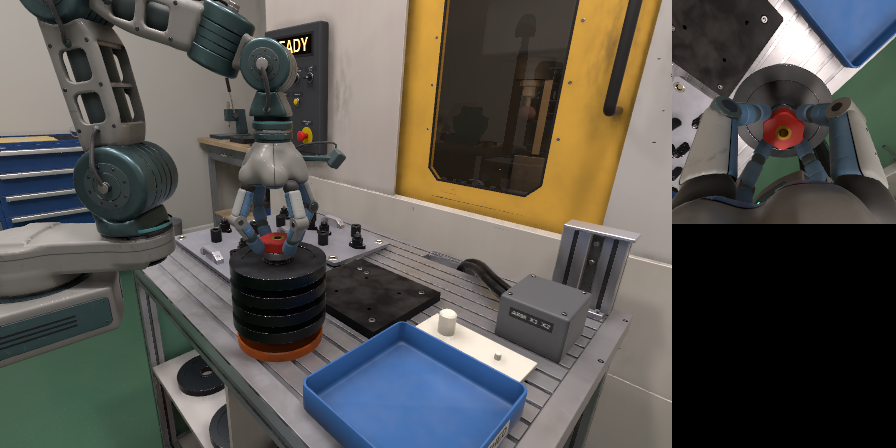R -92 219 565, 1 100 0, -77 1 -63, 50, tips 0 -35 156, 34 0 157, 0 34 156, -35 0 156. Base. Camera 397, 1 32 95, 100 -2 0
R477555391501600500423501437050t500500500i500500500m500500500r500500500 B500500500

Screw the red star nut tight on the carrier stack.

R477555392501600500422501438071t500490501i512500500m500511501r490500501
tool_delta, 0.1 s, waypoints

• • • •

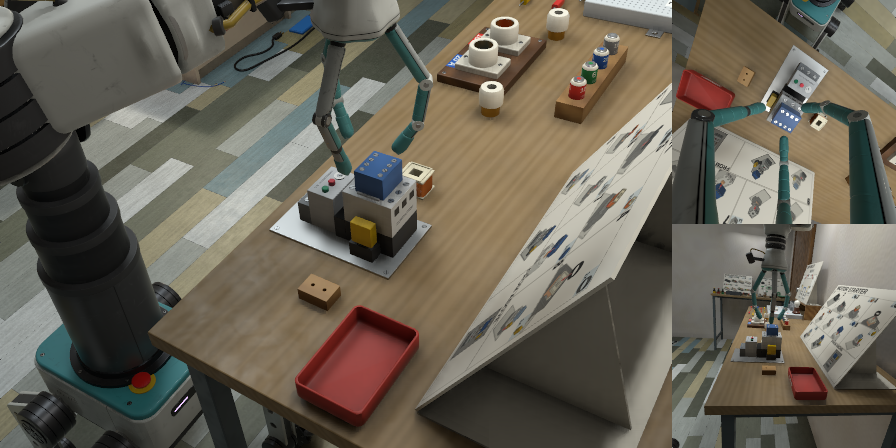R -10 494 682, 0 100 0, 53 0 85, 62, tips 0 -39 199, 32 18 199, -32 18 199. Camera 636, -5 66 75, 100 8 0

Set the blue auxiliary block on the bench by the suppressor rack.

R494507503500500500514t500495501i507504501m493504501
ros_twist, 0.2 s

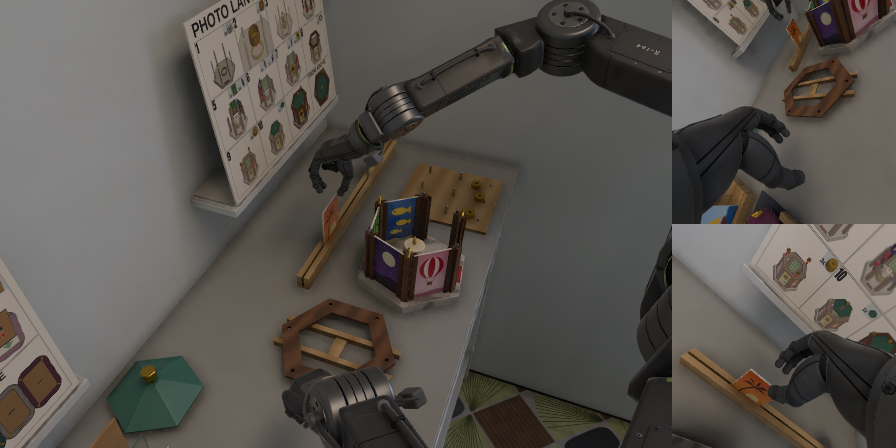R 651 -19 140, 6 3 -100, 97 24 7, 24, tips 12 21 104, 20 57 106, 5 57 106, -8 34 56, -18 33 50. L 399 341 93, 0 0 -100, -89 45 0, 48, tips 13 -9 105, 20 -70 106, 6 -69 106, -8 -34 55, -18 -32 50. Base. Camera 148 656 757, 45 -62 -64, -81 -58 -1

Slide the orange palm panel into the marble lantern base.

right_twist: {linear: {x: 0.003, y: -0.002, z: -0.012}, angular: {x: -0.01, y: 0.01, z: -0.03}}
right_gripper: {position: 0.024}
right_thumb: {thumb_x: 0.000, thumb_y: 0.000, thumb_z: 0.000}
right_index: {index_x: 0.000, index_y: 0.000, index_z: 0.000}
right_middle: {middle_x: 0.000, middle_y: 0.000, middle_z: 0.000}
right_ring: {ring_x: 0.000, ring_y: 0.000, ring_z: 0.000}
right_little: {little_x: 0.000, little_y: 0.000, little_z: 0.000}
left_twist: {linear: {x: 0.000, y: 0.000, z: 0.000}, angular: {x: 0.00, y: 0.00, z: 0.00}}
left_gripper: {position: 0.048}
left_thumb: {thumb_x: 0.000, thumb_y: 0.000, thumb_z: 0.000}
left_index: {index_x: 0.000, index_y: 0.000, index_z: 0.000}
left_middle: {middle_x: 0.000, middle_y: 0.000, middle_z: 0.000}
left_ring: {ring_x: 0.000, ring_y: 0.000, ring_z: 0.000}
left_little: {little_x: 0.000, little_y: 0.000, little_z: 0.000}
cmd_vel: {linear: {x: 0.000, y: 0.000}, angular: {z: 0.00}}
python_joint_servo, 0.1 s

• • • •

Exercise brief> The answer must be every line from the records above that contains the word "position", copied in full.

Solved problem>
right_gripper: {position: 0.024}
left_gripper: {position: 0.048}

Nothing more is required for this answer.